Ia menegaskan bahwa melestarikan budaya bukan hanya melalui pertunjukan seni, tetapi juga melalui nilai-nilai kehidupan seperti gotong royong, kebersamaan, dan kepedulian sosial.
"Semangat menjaga budaya harus terus hidup. Tidak hanya lewat tarian atau pertunjukan seni, tetapi juga melalui kebersamaan masyarakat yang saling mendukung. Semoga Festival Kesenian Harjamukti menjadi awal dari tradisi yang terus berlanjut di tahun-tahun mendatang," pungkasnya.

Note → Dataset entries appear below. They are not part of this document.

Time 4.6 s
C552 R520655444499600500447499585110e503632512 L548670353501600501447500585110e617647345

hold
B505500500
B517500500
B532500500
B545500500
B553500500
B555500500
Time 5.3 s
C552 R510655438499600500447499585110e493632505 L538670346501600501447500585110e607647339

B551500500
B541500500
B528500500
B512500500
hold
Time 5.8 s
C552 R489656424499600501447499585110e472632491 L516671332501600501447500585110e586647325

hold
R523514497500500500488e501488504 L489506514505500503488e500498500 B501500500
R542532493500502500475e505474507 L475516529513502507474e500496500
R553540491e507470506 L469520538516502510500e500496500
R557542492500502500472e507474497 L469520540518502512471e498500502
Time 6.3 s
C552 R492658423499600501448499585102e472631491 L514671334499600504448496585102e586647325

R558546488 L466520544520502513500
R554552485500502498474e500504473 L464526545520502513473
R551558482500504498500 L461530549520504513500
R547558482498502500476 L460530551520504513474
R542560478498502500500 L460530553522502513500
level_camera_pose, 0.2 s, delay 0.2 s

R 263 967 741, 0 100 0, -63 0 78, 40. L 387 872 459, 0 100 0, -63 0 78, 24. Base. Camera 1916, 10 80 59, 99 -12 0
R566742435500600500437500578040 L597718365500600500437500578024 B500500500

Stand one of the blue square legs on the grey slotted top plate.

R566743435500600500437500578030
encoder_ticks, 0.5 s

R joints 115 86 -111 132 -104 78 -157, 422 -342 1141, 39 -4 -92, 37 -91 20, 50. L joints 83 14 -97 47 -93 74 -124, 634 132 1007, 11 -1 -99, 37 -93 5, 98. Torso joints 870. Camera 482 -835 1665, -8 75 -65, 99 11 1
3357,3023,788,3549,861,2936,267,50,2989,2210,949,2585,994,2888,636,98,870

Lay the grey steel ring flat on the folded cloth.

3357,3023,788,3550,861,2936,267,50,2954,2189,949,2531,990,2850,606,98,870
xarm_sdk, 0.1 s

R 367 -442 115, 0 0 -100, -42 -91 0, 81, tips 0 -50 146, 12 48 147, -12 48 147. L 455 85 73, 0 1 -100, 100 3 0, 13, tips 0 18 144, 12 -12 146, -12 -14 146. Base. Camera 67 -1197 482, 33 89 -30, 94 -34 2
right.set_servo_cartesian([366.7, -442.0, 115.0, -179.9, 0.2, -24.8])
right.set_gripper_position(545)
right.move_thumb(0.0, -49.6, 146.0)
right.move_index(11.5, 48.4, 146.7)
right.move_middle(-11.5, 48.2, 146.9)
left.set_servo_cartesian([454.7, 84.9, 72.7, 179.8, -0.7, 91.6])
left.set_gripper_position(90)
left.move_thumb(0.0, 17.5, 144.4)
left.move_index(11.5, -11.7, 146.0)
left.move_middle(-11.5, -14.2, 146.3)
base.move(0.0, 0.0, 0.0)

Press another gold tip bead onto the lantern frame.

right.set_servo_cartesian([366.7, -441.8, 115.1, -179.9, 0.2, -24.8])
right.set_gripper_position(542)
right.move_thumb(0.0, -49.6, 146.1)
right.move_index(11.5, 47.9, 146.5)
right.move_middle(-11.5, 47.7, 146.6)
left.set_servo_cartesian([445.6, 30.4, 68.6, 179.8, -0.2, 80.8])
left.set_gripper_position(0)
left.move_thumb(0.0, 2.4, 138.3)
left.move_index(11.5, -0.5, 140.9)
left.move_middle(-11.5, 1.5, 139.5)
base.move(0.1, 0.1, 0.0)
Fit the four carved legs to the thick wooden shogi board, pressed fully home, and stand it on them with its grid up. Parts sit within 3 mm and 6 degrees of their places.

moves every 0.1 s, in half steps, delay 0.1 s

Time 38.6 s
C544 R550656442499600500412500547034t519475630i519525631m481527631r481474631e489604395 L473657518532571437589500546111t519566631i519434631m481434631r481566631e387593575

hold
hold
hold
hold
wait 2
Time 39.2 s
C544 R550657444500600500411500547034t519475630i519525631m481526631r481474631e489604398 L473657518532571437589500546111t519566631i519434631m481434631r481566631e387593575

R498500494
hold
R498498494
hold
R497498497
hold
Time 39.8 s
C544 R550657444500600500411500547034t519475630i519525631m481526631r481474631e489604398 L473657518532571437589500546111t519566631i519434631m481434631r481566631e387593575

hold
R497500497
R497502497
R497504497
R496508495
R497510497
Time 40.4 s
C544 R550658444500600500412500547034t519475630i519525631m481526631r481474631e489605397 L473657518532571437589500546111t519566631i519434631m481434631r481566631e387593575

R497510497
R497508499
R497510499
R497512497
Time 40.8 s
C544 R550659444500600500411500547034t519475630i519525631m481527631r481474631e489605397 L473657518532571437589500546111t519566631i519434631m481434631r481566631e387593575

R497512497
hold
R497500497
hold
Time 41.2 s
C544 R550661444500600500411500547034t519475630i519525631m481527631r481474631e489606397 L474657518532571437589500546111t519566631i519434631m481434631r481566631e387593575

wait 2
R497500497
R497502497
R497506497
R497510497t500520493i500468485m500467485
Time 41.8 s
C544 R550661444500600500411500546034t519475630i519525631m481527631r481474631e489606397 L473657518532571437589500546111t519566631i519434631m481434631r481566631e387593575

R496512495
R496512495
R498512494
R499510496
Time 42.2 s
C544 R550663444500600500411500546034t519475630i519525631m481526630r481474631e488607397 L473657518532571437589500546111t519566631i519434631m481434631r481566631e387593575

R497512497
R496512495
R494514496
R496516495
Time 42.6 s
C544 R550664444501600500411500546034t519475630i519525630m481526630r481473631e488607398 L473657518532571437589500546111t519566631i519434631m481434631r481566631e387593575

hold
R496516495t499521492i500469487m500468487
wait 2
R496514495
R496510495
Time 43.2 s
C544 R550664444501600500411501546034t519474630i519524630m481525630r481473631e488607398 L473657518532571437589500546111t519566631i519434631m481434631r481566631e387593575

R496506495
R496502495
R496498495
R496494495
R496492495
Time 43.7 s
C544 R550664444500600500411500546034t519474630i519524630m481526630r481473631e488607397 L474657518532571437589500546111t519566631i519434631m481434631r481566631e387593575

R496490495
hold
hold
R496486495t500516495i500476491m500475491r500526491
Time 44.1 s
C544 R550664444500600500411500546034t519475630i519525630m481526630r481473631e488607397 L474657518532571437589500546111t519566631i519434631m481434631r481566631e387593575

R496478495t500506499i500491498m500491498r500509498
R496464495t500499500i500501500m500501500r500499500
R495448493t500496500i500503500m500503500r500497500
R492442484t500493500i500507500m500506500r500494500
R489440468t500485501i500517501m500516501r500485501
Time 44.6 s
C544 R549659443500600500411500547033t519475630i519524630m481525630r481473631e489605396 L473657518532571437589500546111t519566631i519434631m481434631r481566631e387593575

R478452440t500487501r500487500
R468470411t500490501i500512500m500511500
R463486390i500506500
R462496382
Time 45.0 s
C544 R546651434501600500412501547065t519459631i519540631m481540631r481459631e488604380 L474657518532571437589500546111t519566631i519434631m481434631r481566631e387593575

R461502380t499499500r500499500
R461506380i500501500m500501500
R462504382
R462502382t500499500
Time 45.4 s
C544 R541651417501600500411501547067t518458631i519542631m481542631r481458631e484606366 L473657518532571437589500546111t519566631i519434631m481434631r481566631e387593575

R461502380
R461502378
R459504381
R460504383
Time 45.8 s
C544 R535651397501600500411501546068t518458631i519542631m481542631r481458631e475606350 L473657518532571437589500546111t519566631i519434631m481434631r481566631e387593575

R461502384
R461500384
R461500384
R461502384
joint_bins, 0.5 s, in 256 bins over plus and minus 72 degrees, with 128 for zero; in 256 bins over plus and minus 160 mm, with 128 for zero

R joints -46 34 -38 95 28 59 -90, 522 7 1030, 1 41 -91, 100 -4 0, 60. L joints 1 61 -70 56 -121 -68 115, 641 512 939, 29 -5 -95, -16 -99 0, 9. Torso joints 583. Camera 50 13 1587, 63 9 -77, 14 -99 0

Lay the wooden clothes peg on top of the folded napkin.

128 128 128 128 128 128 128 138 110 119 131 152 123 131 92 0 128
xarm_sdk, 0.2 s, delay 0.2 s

Kembalinya Festival Kesenian Harjamukti menjadi bukti bahwa budaya lokal masih memiliki tempat di hati masyarakat. Di tengah perkembangan zaman, panggung ini sekaligus menjadi ruang bagi generasi muda untuk mengenal, mencintai, dan meneruskan warisan budaya Cirebon agar tetap hidup dari generasi ke generasi.